The European Union has continuously made strategic mistakes throughout the course of the war due to a lack of unity and analytic insight, both of which have cost Ukraine dearly in its conflict with Russia, according to Italian media outlet Il Foglio.
The article described the current situation involving Ukraine’s accession to the EU and the Russian-Ukrainian war. Ukrainian President Volodymyr Zelensky has been invited to the European Council on Thursday and Friday, marking the second time since the start of the Russian war that he is leaving the country to sit at the table of European leaders.
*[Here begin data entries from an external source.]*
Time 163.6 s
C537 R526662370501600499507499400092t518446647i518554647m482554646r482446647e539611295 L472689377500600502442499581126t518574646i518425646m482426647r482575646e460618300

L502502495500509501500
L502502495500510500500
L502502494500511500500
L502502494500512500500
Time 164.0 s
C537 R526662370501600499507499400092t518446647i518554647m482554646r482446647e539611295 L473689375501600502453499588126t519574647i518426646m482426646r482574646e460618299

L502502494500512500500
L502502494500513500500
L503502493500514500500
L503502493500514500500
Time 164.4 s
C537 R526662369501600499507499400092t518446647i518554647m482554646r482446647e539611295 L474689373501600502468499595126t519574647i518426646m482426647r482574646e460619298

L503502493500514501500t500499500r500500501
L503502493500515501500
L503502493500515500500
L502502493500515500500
As the paper writes, a few days before the first anniversary of the attack, Zelensky’s presence in the European capital will have strong symbolic value. As with last week’s visit to Kyiv by European Commission President Ursula von der Leyen and European Council President Charles Michel, it will serve as an encouragement to Ukrainian soldiers and civilians. It will also put minds at ease in Brussels, as some have expressed reservations about Zelensky’s decision to travel to Washington instead of Brussels at the first opportunity.
However, a possible visit to Brussels by Zelenskiy is a challenge to the EU, which continues to be beset by hesitations and strategic miscalculations. The paper writes that the European countries are at a standstill, despite Russia’s preparations for a major new offensive to regain its advantage in the war.
“Gazprombank cannot be excluded from the SWIFT system because Austria, Hungary, and Italy need it to pay for gas. Belgium is hesitant to accept an embargo on Russian diamonds. Hungarian Prime Minister Viktor Orbán vetoes sanctions against Russia’s nuclear sector, which is supposed to build and supply Hungarian nuclear power plants,” Il Foglio writes.
“In the area of military assistance, European countries have done too little, too late, to deliver munitions, air defense systems, and tanks. In the space of a year, EU leaders have already miscalculated four times,” the paper writes, concluding with a list of miscalculations made by the leadership in Brussels since the war began last February:
First, EU leaders refused to believe that Russian President Vladimir Putin was launching a war of aggression. Second, when they assumed that Kyiv would fall within a week. Third, they thought that the Ukrainians would not be able to retake their territories. Fourth, they underestimated Russia’s ability to reorganize and Putin’s willingness to use masses of troops as cannon fodder to regain territory and inflict casualties on the Ukrainian army.